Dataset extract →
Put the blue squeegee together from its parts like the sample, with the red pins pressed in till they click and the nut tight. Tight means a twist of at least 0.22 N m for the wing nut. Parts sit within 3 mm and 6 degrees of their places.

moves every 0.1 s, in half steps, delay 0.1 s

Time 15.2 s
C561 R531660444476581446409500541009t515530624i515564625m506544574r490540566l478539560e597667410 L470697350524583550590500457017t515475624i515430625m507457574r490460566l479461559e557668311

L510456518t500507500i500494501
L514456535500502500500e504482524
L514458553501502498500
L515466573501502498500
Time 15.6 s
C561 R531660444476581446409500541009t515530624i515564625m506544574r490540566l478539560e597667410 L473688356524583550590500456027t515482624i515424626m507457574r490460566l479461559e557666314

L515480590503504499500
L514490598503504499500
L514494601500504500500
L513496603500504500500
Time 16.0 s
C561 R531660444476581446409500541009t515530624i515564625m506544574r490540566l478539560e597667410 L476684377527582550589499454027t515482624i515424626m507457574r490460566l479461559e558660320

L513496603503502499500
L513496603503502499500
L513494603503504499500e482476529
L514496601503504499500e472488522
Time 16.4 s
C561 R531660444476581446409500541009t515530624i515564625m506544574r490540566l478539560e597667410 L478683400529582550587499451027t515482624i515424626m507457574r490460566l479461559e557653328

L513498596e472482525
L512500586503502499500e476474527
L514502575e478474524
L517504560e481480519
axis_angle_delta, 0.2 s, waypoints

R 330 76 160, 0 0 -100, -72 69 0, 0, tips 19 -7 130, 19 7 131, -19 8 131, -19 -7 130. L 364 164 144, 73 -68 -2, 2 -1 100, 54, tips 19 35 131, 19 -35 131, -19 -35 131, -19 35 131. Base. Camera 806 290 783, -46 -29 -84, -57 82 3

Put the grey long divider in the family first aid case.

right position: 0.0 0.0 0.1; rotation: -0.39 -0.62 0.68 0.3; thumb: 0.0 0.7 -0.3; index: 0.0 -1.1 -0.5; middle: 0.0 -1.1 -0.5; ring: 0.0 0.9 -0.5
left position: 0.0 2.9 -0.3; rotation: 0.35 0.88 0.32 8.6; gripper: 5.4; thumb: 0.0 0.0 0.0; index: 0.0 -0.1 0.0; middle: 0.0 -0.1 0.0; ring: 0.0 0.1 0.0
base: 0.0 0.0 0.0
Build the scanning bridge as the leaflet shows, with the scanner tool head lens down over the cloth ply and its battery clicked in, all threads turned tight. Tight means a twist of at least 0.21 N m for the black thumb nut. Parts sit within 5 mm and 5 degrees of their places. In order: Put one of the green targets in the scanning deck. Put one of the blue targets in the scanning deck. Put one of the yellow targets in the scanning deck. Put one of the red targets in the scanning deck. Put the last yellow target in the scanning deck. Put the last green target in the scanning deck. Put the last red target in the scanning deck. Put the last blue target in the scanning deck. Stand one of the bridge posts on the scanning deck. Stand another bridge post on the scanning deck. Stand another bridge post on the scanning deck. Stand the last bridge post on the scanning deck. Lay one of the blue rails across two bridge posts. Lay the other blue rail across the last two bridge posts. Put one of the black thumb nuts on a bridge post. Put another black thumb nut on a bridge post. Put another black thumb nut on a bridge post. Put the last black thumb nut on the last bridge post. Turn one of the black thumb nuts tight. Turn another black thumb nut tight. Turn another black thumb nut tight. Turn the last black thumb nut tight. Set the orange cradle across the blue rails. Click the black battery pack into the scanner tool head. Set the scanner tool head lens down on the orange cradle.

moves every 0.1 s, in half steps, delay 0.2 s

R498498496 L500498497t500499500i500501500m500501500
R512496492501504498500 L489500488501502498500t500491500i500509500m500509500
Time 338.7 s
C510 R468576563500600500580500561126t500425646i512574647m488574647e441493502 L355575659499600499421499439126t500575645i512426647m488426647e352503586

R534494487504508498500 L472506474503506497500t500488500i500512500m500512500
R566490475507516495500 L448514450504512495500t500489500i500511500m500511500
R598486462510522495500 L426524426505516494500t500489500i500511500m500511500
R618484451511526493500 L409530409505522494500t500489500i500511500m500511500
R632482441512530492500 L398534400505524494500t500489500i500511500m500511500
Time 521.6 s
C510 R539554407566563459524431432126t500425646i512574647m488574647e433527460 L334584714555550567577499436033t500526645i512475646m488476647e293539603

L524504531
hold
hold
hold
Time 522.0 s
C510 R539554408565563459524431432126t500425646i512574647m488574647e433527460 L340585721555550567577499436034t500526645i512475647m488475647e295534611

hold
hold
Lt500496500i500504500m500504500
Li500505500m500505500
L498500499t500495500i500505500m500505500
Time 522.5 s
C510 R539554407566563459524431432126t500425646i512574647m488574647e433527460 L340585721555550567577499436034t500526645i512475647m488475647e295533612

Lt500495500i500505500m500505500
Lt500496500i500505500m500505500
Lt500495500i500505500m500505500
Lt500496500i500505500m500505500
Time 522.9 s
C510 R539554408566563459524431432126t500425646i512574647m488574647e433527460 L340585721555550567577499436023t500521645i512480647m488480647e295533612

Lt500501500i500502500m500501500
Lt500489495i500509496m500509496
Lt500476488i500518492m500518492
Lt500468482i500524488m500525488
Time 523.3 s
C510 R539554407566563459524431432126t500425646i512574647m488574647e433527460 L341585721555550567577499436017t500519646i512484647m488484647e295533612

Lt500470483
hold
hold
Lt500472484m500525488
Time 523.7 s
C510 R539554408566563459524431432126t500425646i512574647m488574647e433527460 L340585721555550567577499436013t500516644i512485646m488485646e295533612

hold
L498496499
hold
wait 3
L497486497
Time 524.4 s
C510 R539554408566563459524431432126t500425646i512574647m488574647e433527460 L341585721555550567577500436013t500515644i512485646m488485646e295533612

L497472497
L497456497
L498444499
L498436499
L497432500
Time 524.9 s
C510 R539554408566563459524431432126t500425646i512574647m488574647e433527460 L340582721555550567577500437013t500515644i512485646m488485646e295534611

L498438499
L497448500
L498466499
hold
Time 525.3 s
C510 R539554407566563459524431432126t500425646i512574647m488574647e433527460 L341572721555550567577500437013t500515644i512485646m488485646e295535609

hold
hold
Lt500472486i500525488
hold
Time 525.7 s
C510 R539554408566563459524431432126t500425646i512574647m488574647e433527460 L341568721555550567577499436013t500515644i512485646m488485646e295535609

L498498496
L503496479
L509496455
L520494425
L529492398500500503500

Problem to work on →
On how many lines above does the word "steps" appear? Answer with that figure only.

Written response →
2